L'hôpital, souvent, finit aussi par déteindre sur la sphère conjugale. « Avec ma conjointe, nous avons traversé des crises, glisse-t-il sans s'épancher. Des amis m'ont souvent dit ne pas avoir compris comment nous avions tenu. Mais nous avons tenu ! ». Bien sûr la double casquette parent-médecin hospitalier impose tôt ou tard des arbitrages difficiles, « des dilemmes » comme il dit. « Comme à Noël où les difficultés se cristallisent. Je ne vois mes frères et mes sœurs qu'une fois par an, jamais plus. Il y a des sacrifices inévitables à faire pour préserver ses enfants et sa compagne. » Selon lui, une bonne organisation et des relais efficaces sont clés. Lui et sa conjointe ont pu compter sur les grands-parents, tout en faisant appel à une société d'aide à domicile. « Nous avons trouvé une assistante maternelle souple et compréhensive. Il est primordial de constituer une véritable équipe autour de soi », conseille celui qui aura même réussi en s'installant à la campagne à préserver sa troisième passion, celle pour les chevaux.
 

Lucie, neurologue, et Emmanuel, chirurgien, parents de deux garçons de 9 et 12 ans
 

Depuis plus de 12 ans, Lucie et Emmanuel parviennent à concilier leurs missions hospitalières respectives et celles, communes, de parents impliqués.
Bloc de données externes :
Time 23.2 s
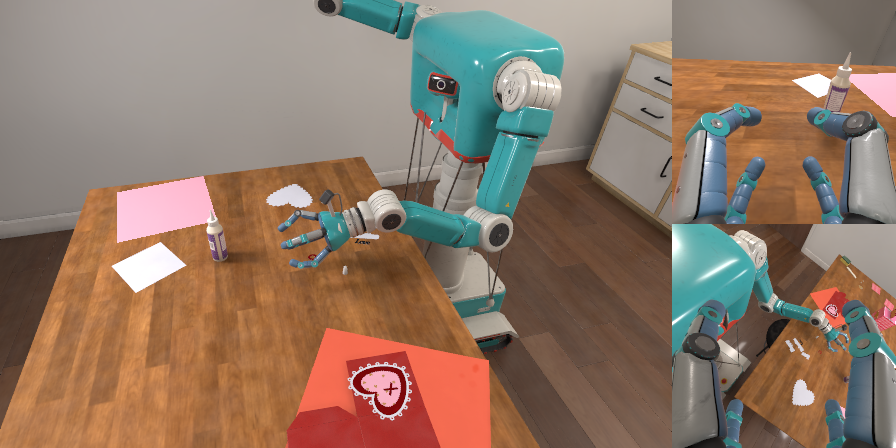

Super-parents, super-médecins ? « Globalement, chez nous, c'est la course un peu tout le temps », sourit Lucie, neurologue. Quand elle rentre à la maison après 19h30, ses deux garçons de 9 et 12 ans ont déjà dîné avec la nounou. Emmanuel, chirurgien, ne chôme pas non plus, loin s’en faut, avec ses deux jours à deux jours et demi de bloc par semaine, auxquels il faut ajouter les visites et les tâches diverses à l'hôpital, sans compter les week-ends d'astreinte. Sans aide extérieure, sans « nounou à temps plein », ici plus qu'ailleurs, rien ne serait possible, admet le couple parisien.
 

« J'ai une charge mentale de fou »
 

« On imagine mal à quel point il faut tout planifier. Ma vie est devenue une liste de choses à faire en permanence, c'est un truc de dingue, raconte Lucie. J'ai une charge mentale de fou, tout le temps en train d'anticiper au maximum. A chaque fois, je me dis que ça ne peut pas être plus... mais c'est toujours plus. Avec les enfants qui grandissent, les activités supplémentaires, les problèmes liés à notre logement... ». Malgré ces contraintes, Emmanuel estime quant à lui que « c'est une richesse pour des enfants que de voir leurs parents passionnés par leur métier ». Même quand les bips d'urgence sonnent sans arrêt ou que l'un des parents est obligé de sortir précipitamment du cinéma pour répondre à un appel de l'hôpital.